Use the right withdrawal rate.

Conventional wisdom has long held that people can safely pull 4 percent out of their investments each year and feel confident their money would last throughout their retirement. However, with the current low-interest environment, even 4 percent may be too much. Morningstar Investment Management says a 2.8 percent withdrawal rate may be safer nowadays. "People get into trouble when they start taking out 7, 8, 9 percent each year," Roberts says. "They're going to run out of money."

Avoid making withdrawals in a down market.

Pulling money out of investments when the market is down takes a bad situation and makes it even worse. "If you're taking money out of a portfolio and it's losing money, that has a profound effect on its worth," Davis says. Rather than depleting already depressed market funds, Hastings recommends people keep a cash reserve. "Have a good six months to a year's [worth of money] in cash so you have a cushion and don't have to sell in a down market."

Look for investments with dividends.

Some investments offer dividends that can supplement other sources of retirement income. However, care must be taken to ensure money doesn't go into risky investments simply for the sake of a dividend. "We use bond ladders that are tight and reduce risk," Davis says. What's more, people should understand how dividends are paid out and include that money in their budget. "The income comes from the quantity of shares," Hastings says, "not the price of shares."

Buy an annuity.

Although often misunderstood, "Certain types of annuities are a good way to ensure you don't run out of money," Cloud says. "But you have to be careful. There are a lot of different annuities, and they are complex." Annuities may require a large lump-sum payment upfront, and Roberts recommends people limit their investment to no more than 30 to 40 percent of their assets. In exchange for that payment, an annuity can provide periodic payments for life. While it may sound like the perfect solution for someone running short of cash, they do come with drawbacks. Payments may not increase at the rate of inflation, and fees can be high.

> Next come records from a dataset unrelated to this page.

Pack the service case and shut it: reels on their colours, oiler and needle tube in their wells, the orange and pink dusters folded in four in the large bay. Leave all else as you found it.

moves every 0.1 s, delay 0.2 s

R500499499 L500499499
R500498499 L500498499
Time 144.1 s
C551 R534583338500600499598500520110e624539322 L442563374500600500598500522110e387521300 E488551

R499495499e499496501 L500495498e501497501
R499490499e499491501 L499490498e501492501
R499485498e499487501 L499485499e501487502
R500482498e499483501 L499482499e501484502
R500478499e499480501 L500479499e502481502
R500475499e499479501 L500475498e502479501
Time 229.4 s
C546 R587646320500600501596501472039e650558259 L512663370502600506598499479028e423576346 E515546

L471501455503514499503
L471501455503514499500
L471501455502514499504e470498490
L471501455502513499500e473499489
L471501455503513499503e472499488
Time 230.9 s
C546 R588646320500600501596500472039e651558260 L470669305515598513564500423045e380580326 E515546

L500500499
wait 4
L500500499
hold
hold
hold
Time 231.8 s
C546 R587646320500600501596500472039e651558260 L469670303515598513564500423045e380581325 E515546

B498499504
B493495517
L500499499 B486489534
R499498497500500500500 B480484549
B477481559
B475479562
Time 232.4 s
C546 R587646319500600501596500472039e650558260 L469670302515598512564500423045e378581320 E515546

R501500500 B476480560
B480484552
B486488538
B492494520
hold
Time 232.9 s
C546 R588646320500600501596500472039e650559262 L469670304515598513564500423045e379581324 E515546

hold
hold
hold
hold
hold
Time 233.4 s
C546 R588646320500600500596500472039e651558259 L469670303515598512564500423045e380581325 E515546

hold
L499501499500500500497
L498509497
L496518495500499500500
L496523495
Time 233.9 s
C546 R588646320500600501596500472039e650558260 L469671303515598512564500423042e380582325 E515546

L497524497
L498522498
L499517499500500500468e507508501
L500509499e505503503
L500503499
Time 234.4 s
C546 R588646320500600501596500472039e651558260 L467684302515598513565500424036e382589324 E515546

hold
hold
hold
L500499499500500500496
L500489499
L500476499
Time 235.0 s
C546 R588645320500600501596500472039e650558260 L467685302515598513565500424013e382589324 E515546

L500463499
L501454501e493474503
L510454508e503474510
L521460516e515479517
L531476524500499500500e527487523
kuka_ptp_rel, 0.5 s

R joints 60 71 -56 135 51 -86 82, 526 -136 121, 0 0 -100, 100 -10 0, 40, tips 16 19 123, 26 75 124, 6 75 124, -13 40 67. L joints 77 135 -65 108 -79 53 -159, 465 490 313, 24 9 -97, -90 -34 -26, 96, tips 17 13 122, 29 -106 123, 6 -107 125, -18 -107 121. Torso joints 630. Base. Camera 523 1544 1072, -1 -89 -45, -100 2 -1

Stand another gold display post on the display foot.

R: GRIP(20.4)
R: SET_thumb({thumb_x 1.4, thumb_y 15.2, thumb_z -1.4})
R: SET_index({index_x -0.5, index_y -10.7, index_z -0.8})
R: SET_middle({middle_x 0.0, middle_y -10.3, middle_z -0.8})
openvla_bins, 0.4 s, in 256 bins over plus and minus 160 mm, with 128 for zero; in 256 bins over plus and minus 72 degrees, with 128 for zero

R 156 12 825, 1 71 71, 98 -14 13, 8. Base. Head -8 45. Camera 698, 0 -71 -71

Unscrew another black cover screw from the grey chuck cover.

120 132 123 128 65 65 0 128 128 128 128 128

Consider a reverse mortgage.

Also known as home equity conversion mortgages, reverse mortgages make monthly payments to seniors age 62 or older. The payments are made against the available equity in a home, and once the senior passes away, the loan must be repaid. Typically, this is done through the sale of the house. To avoid losing the house, Hastings says some people are getting creative and using private reverse mortgages in which they set up loans with family members rather than a bank or other lending institutions. To avoid running afoul of gift tax laws, it's best to set up these private mortgages with the help of a financial professional.

Stop spending so much.

Many times, seniors continue to maintain the same lifestyle in retirement that they had while working. For example, couples may continue to keep multiple cars long after both partners are done commuting. "Even if they are paid off, you still have expenses for them," Paddock says. Those costs include insurance, registration fees and regular maintenance. Other ways to spend less include downgrading internet, phone and cable packages. In more extreme cases, downsizing to a smaller home or to a more affordable part of the country may be necessary.

Make sure you're properly insured.

Having a retirement fund flush with cash might not do much good if you don't have adequate insurance. Canceling the homeowner's policy or reducing car insurance to the lowest level possible could be penny-wise but pound-foolish if tragedy strikes. As for health care, Medicare will pay for most medical treatment, but you'll need a separate policy to pay for long-term care, an expense that can quickly deplete anyone's savings. Don't overlook the importance of life insurance either, if you'll leave behind a spouse or other dependent.